L’histoire est, malheureusement, l’une des disciplines les plus vulnérables en période de conflit géopolitique prolongé. Depuis le Moyen Âge, les chroniqueurs écrivaient souvent l’histoire en fonction des intérêts des dirigeants en place. Ces pratiques n’ont pas disparu ; au contraire, elles se sont renforcées et habillées des attributs apparents de travaux historiques sérieux — notes de bas de page, archives citées, vocabulaire académique — tout en poursuivant des objectifs politiques précis. Dans ce contexte, il devient particulièrement difficile pour le grand public de distinguer une recherche réellement indépendante d’un récit construit a priori, dont les conclusions ont été fixées avant même que l’enquête ne commence.

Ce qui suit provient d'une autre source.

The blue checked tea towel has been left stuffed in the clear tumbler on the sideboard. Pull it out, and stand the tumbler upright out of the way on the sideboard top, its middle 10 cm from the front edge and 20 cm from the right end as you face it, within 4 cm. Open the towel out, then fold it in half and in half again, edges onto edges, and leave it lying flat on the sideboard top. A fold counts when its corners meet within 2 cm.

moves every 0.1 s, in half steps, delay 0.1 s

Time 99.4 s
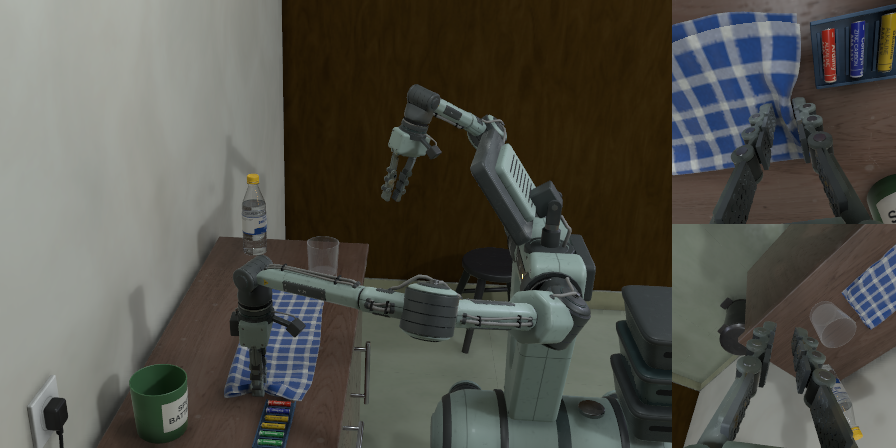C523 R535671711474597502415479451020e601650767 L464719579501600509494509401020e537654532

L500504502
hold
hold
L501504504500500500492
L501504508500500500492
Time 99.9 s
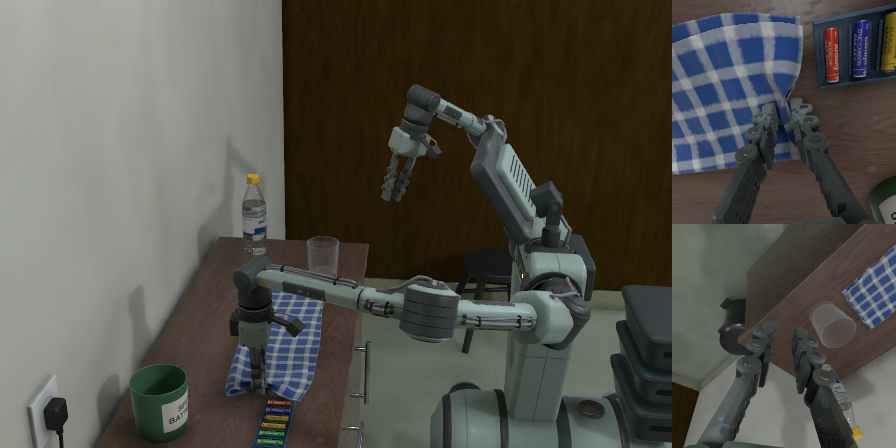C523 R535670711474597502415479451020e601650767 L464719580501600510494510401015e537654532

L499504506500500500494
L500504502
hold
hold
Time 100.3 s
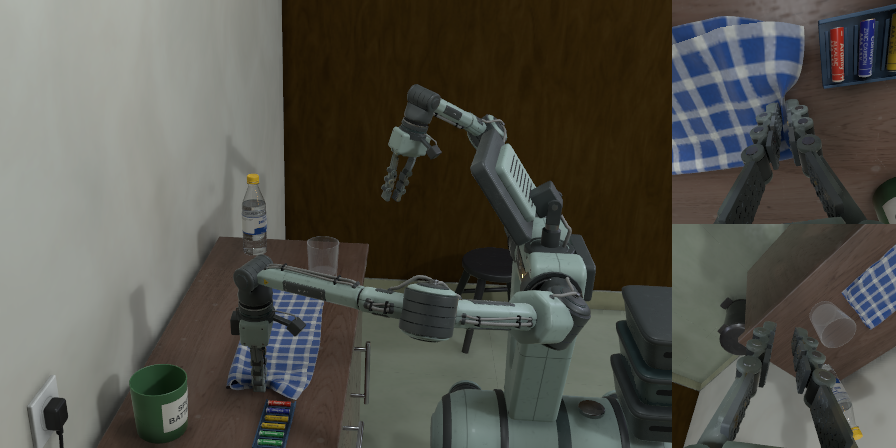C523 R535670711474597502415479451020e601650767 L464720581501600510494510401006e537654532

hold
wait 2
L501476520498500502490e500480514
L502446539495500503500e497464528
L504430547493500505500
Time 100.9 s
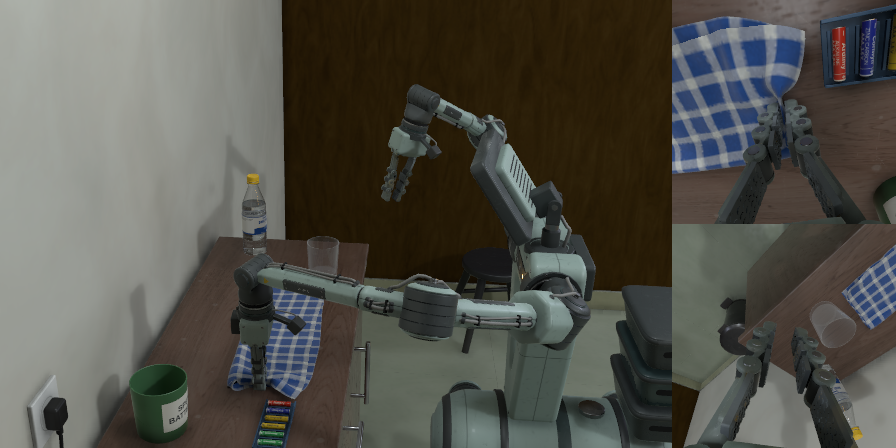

Le rôle de la recherche historique dans le débat public est d’offrir un cadre de compréhension qui dépasse la rhétorique immédiate, qui contextualise les événements et qui rappelle que le passé n’est jamais un bloc monolithique, mais un champ d’interprétations fondé sur des faits vérifiables et une analyse critique.
Les historiens académiques disposent de plusieurs leviers pour préserver et promouvoir une compréhension plus équilibrée, critique et nuancée du passé. Le premier consiste à faire preuve d’une transparence méthodologique, en expliquant clairement comment se construit une recherche, quels sont les critères de sélection des sources, quelles en sont les limites et comment elles sont confrontées et interprétées. Cette démarche permet de renforcer la confiance du public et de rappeler que l’histoire repose sur un travail critique rigoureux.
Il est également essentiel de diffuser les résultats des recherches bien au-delà du seul cercle académique. Cela suppose de recourir à des formats variés et accessibles : articles de vulgarisation, interventions dans les médias, podcasts, documentaires ou encore participation à des débats publics.